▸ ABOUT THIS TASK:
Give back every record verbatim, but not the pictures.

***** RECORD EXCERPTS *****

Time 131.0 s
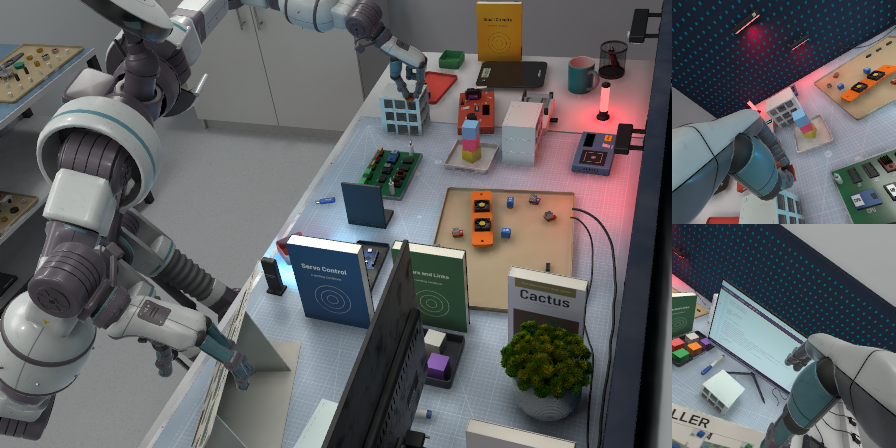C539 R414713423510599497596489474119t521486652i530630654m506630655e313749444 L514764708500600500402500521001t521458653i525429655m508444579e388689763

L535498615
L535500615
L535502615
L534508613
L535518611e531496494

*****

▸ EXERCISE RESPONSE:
Time 131.0 s
C539 R414713423510599497596489474119t521486652i530630654m506630655e313749444 L514764708500600500402500521001t521458653i525429655m508444579e388689763

L535498615
L535500615
L535502615
L534508613
L535518611e531496494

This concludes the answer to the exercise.